[Mesa-dev] [PATCH v2 23/25] radeonsi: use a single descriptor for the GSVS ring
Nicolai Hähnle
nhaehnle at gmail.com
Tue Dec 6 10:48:34 UTC 2016
From: Nicolai Hähnle <nicolai.haehnle at amd.com>
We can hardcode all of the fields for swizzling in the geometry shader.

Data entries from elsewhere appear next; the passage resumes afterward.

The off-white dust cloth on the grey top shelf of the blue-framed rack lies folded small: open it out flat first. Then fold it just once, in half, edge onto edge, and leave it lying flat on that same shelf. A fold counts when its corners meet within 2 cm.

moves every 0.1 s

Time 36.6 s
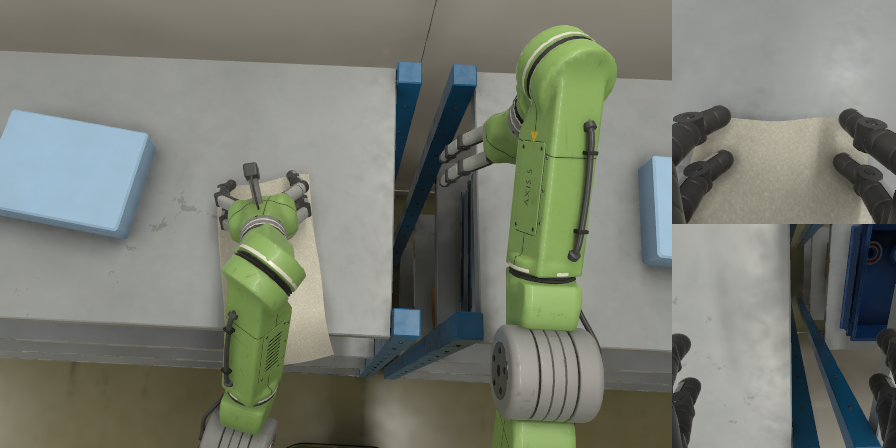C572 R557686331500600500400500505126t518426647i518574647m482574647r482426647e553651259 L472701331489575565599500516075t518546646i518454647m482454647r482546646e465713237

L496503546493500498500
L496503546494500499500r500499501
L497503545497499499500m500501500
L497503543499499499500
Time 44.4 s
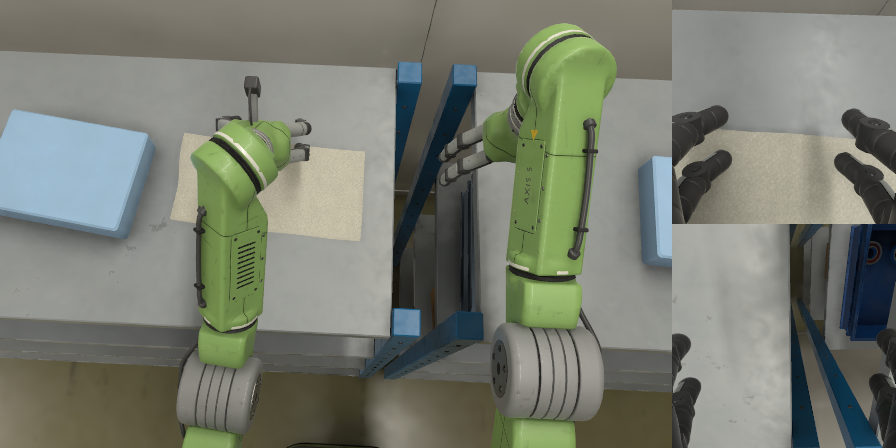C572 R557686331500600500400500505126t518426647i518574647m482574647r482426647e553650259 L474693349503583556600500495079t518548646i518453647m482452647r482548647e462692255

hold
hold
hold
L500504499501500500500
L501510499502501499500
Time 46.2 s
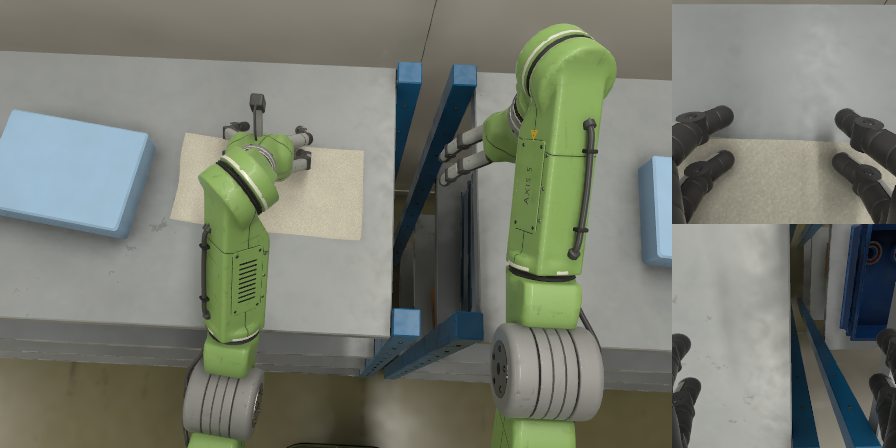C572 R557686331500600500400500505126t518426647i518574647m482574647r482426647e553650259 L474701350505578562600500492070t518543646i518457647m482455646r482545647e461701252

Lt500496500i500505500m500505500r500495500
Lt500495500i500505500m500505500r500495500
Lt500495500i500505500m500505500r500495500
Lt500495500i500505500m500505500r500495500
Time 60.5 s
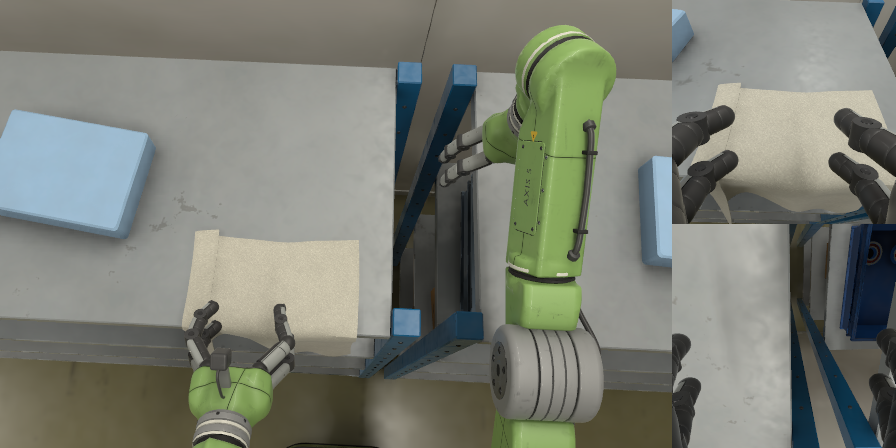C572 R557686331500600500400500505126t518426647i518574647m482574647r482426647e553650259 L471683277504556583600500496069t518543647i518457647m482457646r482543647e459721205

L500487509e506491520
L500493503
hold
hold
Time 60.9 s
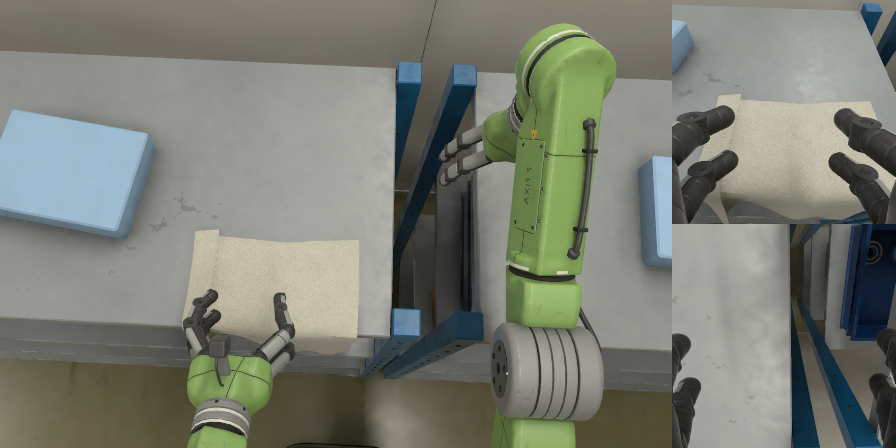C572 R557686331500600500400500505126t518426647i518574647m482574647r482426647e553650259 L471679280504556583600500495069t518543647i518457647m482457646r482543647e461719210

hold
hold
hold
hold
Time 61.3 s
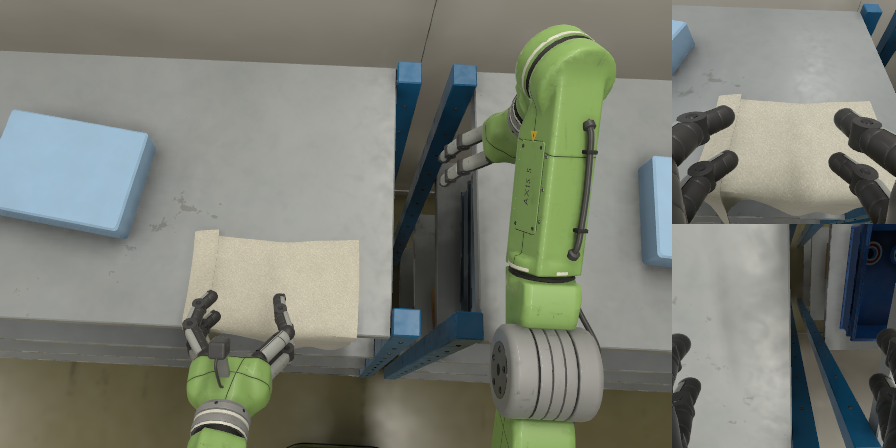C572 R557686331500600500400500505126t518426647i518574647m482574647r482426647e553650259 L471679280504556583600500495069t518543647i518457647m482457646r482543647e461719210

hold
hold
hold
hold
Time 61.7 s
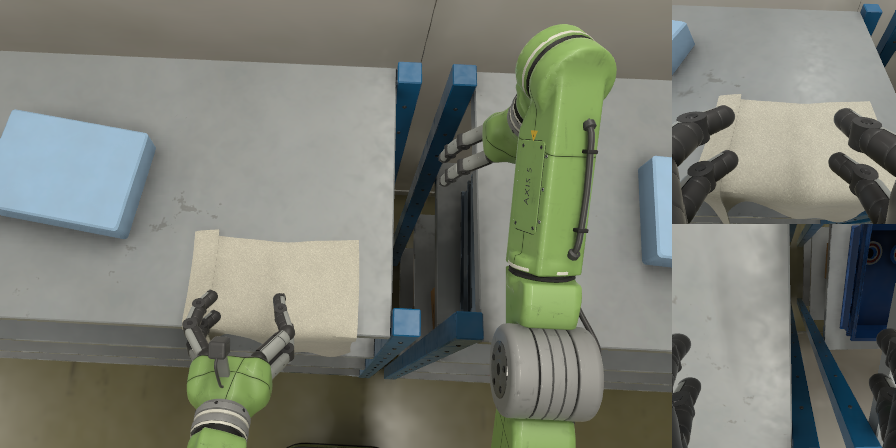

The advantage is that we use fewer descriptor slots and we no longer have to
update any of the (ring) descriptors when the geometry shader changes.
---
src/gallium/drivers/radeonsi/si_pipe.h | 1 -
src/gallium/drivers/radeonsi/si_shader.c | 73 ++++++++++++++++++++++---
src/gallium/drivers/radeonsi/si_state.h | 6 +-
src/gallium/drivers/radeonsi/si_state_shaders.c | 37 +------------
4 files changed, 67 insertions(+), 50 deletions(-)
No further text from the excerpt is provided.